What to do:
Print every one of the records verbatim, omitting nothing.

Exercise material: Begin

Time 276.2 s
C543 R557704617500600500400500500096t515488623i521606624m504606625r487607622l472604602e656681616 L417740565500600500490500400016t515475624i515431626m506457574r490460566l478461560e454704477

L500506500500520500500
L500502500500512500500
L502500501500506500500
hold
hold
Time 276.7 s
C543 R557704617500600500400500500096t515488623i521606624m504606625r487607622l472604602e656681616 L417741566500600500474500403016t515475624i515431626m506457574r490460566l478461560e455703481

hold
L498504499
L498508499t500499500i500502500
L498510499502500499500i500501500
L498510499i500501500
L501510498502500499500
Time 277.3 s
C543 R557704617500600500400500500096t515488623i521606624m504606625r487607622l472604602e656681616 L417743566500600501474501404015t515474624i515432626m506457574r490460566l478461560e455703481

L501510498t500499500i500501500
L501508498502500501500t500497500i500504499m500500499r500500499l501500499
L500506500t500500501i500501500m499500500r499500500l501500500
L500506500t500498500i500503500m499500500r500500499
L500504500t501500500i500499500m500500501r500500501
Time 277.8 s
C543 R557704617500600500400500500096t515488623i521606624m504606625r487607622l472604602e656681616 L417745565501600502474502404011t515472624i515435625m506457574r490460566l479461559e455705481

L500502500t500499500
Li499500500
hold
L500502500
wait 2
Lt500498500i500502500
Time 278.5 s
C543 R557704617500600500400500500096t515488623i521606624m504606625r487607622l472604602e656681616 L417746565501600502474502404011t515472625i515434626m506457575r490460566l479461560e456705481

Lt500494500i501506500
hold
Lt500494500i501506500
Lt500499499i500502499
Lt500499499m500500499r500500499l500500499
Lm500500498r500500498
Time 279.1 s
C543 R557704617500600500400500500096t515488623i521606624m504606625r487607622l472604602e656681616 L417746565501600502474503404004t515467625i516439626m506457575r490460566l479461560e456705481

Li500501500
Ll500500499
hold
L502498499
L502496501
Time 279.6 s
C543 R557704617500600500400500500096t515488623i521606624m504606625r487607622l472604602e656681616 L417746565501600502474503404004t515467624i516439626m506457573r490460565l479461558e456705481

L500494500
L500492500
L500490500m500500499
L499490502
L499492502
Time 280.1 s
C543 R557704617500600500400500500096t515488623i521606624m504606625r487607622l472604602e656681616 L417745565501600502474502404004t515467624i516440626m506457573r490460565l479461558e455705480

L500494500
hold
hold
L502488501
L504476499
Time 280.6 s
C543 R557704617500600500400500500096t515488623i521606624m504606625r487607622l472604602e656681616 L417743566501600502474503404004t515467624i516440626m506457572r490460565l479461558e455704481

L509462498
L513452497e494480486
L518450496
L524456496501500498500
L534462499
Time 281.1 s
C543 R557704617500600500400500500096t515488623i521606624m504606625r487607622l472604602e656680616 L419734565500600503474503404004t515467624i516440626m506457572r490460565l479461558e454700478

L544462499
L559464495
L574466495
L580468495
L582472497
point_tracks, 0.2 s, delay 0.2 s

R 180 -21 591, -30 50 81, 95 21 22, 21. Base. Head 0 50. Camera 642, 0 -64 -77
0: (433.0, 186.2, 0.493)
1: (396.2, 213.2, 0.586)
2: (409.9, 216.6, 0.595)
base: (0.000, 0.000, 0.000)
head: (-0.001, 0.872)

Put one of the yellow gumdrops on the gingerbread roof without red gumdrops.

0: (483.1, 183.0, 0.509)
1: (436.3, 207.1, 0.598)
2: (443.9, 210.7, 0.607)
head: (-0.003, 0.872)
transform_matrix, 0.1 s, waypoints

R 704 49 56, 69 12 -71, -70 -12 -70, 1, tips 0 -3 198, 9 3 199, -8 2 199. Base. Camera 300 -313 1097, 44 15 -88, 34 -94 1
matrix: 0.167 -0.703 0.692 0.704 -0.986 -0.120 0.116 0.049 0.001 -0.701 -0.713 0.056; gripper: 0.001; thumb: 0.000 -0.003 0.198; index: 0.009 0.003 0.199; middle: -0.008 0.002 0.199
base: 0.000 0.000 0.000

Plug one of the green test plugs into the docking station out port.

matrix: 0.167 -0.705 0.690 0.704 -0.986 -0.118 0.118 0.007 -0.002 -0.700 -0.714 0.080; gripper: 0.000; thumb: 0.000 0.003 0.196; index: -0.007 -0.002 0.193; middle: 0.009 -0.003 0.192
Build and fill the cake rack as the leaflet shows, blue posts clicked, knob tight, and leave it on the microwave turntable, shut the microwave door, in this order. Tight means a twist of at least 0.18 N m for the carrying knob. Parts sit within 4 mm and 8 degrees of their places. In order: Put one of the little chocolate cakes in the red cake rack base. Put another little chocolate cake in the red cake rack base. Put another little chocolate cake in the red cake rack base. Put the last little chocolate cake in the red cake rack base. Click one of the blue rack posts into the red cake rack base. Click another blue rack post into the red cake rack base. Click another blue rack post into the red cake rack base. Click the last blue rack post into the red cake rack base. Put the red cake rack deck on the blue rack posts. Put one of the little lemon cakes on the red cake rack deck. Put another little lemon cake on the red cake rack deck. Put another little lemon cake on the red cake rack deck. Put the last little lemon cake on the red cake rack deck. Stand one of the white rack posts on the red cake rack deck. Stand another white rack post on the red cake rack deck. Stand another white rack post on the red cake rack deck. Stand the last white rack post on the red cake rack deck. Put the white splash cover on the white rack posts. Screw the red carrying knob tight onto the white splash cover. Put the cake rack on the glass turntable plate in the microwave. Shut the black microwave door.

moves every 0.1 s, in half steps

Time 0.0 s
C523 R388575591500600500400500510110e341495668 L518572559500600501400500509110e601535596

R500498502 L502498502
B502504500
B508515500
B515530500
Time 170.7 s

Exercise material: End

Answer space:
Time 276.2 s
C543 R557704617500600500400500500096t515488623i521606624m504606625r487607622l472604602e656681616 L417740565500600500490500400016t515475624i515431626m506457574r490460566l478461560e454704477

L500506500500520500500
L500502500500512500500
L502500501500506500500
hold
hold
Time 276.7 s
C543 R557704617500600500400500500096t515488623i521606624m504606625r487607622l472604602e656681616 L417741566500600500474500403016t515475624i515431626m506457574r490460566l478461560e455703481

hold
L498504499
L498508499t500499500i500502500
L498510499502500499500i500501500
L498510499i500501500
L501510498502500499500
Time 277.3 s
C543 R557704617500600500400500500096t515488623i521606624m504606625r487607622l472604602e656681616 L417743566500600501474501404015t515474624i515432626m506457574r490460566l478461560e455703481

L501510498t500499500i500501500
L501508498502500501500t500497500i500504499m500500499r500500499l501500499
L500506500t500500501i500501500m499500500r499500500l501500500
L500506500t500498500i500503500m499500500r500500499
L500504500t501500500i500499500m500500501r500500501
Time 277.8 s
C543 R557704617500600500400500500096t515488623i521606624m504606625r487607622l472604602e656681616 L417745565501600502474502404011t515472624i515435625m506457574r490460566l479461559e455705481

L500502500t500499500
Li499500500
hold
L500502500
wait 2
Lt500498500i500502500
Time 278.5 s
C543 R557704617500600500400500500096t515488623i521606624m504606625r487607622l472604602e656681616 L417746565501600502474502404011t515472625i515434626m506457575r490460566l479461560e456705481

Lt500494500i501506500
hold
Lt500494500i501506500
Lt500499499i500502499
Lt500499499m500500499r500500499l500500499
Lm500500498r500500498
Time 279.1 s
C543 R557704617500600500400500500096t515488623i521606624m504606625r487607622l472604602e656681616 L417746565501600502474503404004t515467625i516439626m506457575r490460566l479461560e456705481

Li500501500
Ll500500499
hold
L502498499
L502496501
Time 279.6 s
C543 R557704617500600500400500500096t515488623i521606624m504606625r487607622l472604602e656681616 L417746565501600502474503404004t515467624i516439626m506457573r490460565l479461558e456705481

L500494500
L500492500
L500490500m500500499
L499490502
L499492502
Time 280.1 s
C543 R557704617500600500400500500096t515488623i521606624m504606625r487607622l472604602e656681616 L417745565501600502474502404004t515467624i516440626m506457573r490460565l479461558e455705480

L500494500
hold
hold
L502488501
L504476499
Time 280.6 s
C543 R557704617500600500400500500096t515488623i521606624m504606625r487607622l472604602e656681616 L417743566501600502474503404004t515467624i516440626m506457572r490460565l479461558e455704481

L509462498
L513452497e494480486
L518450496
L524456496501500498500
L534462499
Time 281.1 s
C543 R557704617500600500400500500096t515488623i521606624m504606625r487607622l472604602e656680616 L419734565500600503474503404004t515467624i516440626m506457572r490460565l479461558e454700478

L544462499
L559464495
L574466495
L580468495
L582472497
point_tracks, 0.2 s, delay 0.2 s

R 180 -21 591, -30 50 81, 95 21 22, 21. Base. Head 0 50. Camera 642, 0 -64 -77
0: (433.0, 186.2, 0.493)
1: (396.2, 213.2, 0.586)
2: (409.9, 216.6, 0.595)
base: (0.000, 0.000, 0.000)
head: (-0.001, 0.872)

Put one of the yellow gumdrops on the gingerbread roof without red gumdrops.

0: (483.1, 183.0, 0.509)
1: (436.3, 207.1, 0.598)
2: (443.9, 210.7, 0.607)
head: (-0.003, 0.872)
transform_matrix, 0.1 s, waypoints

R 704 49 56, 69 12 -71, -70 -12 -70, 1, tips 0 -3 198, 9 3 199, -8 2 199. Base. Camera 300 -313 1097, 44 15 -88, 34 -94 1
matrix: 0.167 -0.703 0.692 0.704 -0.986 -0.120 0.116 0.049 0.001 -0.701 -0.713 0.056; gripper: 0.001; thumb: 0.000 -0.003 0.198; index: 0.009 0.003 0.199; middle: -0.008 0.002 0.199
base: 0.000 0.000 0.000

Plug one of the green test plugs into the docking station out port.

matrix: 0.167 -0.705 0.690 0.704 -0.986 -0.118 0.118 0.007 -0.002 -0.700 -0.714 0.080; gripper: 0.000; thumb: 0.000 0.003 0.196; index: -0.007 -0.002 0.193; middle: 0.009 -0.003 0.192
Build and fill the cake rack as the leaflet shows, blue posts clicked, knob tight, and leave it on the microwave turntable, shut the microwave door, in this order. Tight means a twist of at least 0.18 N m for the carrying knob. Parts sit within 4 mm and 8 degrees of their places. In order: Put one of the little chocolate cakes in the red cake rack base. Put another little chocolate cake in the red cake rack base. Put another little chocolate cake in the red cake rack base. Put the last little chocolate cake in the red cake rack base. Click one of the blue rack posts into the red cake rack base. Click another blue rack post into the red cake rack base. Click another blue rack post into the red cake rack base. Click the last blue rack post into the red cake rack base. Put the red cake rack deck on the blue rack posts. Put one of the little lemon cakes on the red cake rack deck. Put another little lemon cake on the red cake rack deck. Put another little lemon cake on the red cake rack deck. Put the last little lemon cake on the red cake rack deck. Stand one of the white rack posts on the red cake rack deck. Stand another white rack post on the red cake rack deck. Stand another white rack post on the red cake rack deck. Stand the last white rack post on the red cake rack deck. Put the white splash cover on the white rack posts. Screw the red carrying knob tight onto the white splash cover. Put the cake rack on the glass turntable plate in the microwave. Shut the black microwave door.

moves every 0.1 s, in half steps

Time 0.0 s
C523 R388575591500600500400500510110e341495668 L518572559500600501400500509110e601535596

R500498502 L502498502
B502504500
B508515500
B515530500
Time 170.7 s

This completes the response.